Querido lector, por desgracia esto no es algo excepcional. Cada día que pasa, la injusticia avanza por Al Quds, ocupándolo todo. ¿Seguiremos premitiendo que aquellas esquinas de la ciudad en que aún queda dignidad humana también sucumban a la indiscutible superioridad de quien tiene las armas? Seguro que sí lo permitiremos, ¿por qué íbamos a cambiar ahora de actitud? Feliz café.

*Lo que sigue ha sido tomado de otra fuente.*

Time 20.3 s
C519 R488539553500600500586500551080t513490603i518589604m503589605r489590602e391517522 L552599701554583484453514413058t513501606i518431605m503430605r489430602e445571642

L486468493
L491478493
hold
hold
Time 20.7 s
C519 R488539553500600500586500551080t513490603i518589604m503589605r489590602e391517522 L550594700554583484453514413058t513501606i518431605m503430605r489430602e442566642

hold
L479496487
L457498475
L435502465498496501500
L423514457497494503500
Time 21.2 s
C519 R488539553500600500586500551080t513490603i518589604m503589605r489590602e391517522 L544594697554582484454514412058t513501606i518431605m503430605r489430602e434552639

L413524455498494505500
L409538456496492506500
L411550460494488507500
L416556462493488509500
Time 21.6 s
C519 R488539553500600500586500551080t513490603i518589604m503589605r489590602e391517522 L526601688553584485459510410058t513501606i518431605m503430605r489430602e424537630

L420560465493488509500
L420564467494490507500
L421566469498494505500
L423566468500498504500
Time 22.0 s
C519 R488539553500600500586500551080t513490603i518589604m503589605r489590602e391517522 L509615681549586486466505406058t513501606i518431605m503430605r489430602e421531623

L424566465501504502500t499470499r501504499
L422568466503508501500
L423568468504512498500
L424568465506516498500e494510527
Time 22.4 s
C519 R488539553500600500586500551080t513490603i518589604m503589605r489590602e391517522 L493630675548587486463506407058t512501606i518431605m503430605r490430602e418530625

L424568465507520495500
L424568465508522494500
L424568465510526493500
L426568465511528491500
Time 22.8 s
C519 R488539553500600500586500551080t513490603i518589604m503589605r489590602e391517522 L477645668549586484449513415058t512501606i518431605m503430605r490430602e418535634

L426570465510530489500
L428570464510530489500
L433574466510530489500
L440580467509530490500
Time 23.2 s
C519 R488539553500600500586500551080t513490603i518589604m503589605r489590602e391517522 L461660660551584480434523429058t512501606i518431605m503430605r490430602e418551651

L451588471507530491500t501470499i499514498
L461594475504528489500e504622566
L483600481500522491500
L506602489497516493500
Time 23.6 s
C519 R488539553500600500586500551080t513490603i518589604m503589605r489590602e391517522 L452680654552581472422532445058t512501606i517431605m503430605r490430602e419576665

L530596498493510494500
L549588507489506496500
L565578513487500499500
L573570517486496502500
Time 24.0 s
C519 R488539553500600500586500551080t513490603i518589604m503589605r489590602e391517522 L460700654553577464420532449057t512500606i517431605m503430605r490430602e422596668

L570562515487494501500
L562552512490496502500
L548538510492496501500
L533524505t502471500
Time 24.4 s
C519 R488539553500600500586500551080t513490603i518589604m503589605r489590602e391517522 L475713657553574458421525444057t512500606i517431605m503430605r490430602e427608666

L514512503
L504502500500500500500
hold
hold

lunes, 10 de agosto de 2009

Meir Margalit, un israelí atípico

Su agradale acento argentino recubre palabras sinceras desde la primera vez que lo ví. Menudo, luchador incansable, caballeroso, valiente, Meir Margalit es un israelí anómalo. Condena con rotundidad la política israelí de ocupación y opresión. Desde su puesto de miembro del pleno del ayuntamiento de Al Quds (Jerusalem) por Meretz -único partido de la izquierda israelí- y de miembro del Comité israelí contra la demolición de casas (ICAHD), Meir pelea a diario para frenar a desarabización de Al Quds (Jerusalem) y para que miles de palestinos de Al Quds no se queden sin casa injustamente.

Cada mes hipoteca su sueldo, entregándolo por adelantado al ICAHD para que sus proyectos puedan seguir adelante. Cuando la municipalidad de Jerusalem decide demoler una casa palestina, el ICAH se desplaza a la zona, y se pone delante de los bulldozers para evitar la expropiación ilegítima, que viola los principios más básicos del derecho de propiedad que con tanta asiduidad se bendice en Occidente. En Al Quds las casas palestinas son demolidas con órdenes municipales de lo más banales, siendo el objetivo último crear asentamientos israelís en Al Quds oriental.

El pasado mes de julio tuve ocasión de pasar 2 días con Meir. Por desgracia, esos días el ayuntamiento de Al Quds había decidido desafiar la política de Obama y continuar las demoliciones de casas, que llevaban paradas desde la visita de Hillary Clinton. El teléfono de Meir no dejó de sonar ni un instante, y estuvímos moviéndonos de punta a punta de Al Quds todo el tiempo, viendo las tropelías que se cometen en los barrios palestinos. Es admirable ver cómo Meir conoce cada rincón de la ciudad, cada asentamiento de la parte vieja, cada persona... No es concebible algo así en un concejal de nuestro país, que además sólo busca disminuir el sufrimiento de quienes viven con la incertidumbre eterna, de saber cuándo será demolida su casa.

Por desgracia, Meir Margalit es un israelí atípico. Meretz tiene sólo 3 miembros en el pleno del ayuntamiento de Al Quds. El ICAHD vive del respaldo de la cooperación internacional, con importante financiación española. Es necesario multiplicar los esfuerzos económicos y la presión política de la sociedad civil internacional, para tratar de fortalecer las asociaciones israelís que quieren la paz. De lo contrario, desaparecerán y no habrá oposición política ni ciudadana en Israel.

Querido lector, ya puede olvidarse de estas "chungas movidas" de israelís y palestinos, que estamos en agosto y en España se está muy bien. No hay que amargarse. Disfrute de su café.